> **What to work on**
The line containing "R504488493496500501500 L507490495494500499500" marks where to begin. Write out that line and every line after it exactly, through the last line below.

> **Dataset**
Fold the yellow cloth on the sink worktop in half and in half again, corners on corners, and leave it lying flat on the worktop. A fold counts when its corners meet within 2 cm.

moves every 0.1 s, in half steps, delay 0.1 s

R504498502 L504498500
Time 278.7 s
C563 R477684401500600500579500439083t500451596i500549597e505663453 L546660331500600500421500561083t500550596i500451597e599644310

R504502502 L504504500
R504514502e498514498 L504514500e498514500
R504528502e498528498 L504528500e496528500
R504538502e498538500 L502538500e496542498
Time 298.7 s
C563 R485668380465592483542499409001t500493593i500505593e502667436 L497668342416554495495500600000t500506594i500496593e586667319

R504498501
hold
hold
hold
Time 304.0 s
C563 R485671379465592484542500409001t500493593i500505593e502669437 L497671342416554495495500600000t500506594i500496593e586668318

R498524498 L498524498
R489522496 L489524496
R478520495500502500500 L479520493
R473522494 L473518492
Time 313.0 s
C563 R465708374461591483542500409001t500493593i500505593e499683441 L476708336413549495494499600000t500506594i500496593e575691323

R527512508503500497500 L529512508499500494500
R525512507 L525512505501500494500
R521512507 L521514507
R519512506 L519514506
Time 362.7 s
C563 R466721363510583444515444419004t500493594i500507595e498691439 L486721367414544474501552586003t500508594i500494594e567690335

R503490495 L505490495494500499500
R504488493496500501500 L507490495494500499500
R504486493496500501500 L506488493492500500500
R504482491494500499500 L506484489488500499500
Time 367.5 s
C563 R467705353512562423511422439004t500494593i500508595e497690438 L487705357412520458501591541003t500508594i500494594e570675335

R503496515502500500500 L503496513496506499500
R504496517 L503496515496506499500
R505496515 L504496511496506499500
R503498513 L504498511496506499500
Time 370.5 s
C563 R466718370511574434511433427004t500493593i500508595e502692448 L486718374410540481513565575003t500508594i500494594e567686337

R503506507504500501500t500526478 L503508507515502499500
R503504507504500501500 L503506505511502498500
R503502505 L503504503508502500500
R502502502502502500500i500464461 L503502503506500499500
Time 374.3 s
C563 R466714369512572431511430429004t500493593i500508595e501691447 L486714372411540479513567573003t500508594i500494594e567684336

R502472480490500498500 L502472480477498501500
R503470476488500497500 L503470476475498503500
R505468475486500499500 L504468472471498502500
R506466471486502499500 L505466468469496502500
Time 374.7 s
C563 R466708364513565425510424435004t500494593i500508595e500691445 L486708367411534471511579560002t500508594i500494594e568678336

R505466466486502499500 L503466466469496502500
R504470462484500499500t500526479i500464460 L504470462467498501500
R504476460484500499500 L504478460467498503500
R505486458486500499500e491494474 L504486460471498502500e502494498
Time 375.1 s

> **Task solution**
R504488493496500501500 L507490495494500499500
R504486493496500501500 L506488493492500500500
R504482491494500499500 L506484489488500499500
Time 367.5 s
C563 R467705353512562423511422439004t500494593i500508595e497690438 L487705357412520458501591541003t500508594i500494594e570675335

R503496515502500500500 L503496513496506499500
R504496517 L503496515496506499500
R505496515 L504496511496506499500
R503498513 L504498511496506499500
Time 370.5 s
C563 R466718370511574434511433427004t500493593i500508595e502692448 L486718374410540481513565575003t500508594i500494594e567686337

R503506507504500501500t500526478 L503508507515502499500
R503504507504500501500 L503506505511502498500
R503502505 L503504503508502500500
R502502502502502500500i500464461 L503502503506500499500
Time 374.3 s
C563 R466714369512572431511430429004t500493593i500508595e501691447 L486714372411540479513567573003t500508594i500494594e567684336

R502472480490500498500 L502472480477498501500
R503470476488500497500 L503470476475498503500
R505468475486500499500 L504468472471498502500
R506466471486502499500 L505466468469496502500
Time 374.7 s
C563 R466708364513565425510424435004t500494593i500508595e500691445 L486708367411534471511579560002t500508594i500494594e568678336

R505466466486502499500 L503466466469496502500
R504470462484500499500t500526479i500464460 L504470462467498501500
R504476460484500499500 L504478460467498503500
R505486458486500499500e491494474 L504486460471498502500e502494498
Time 375.1 s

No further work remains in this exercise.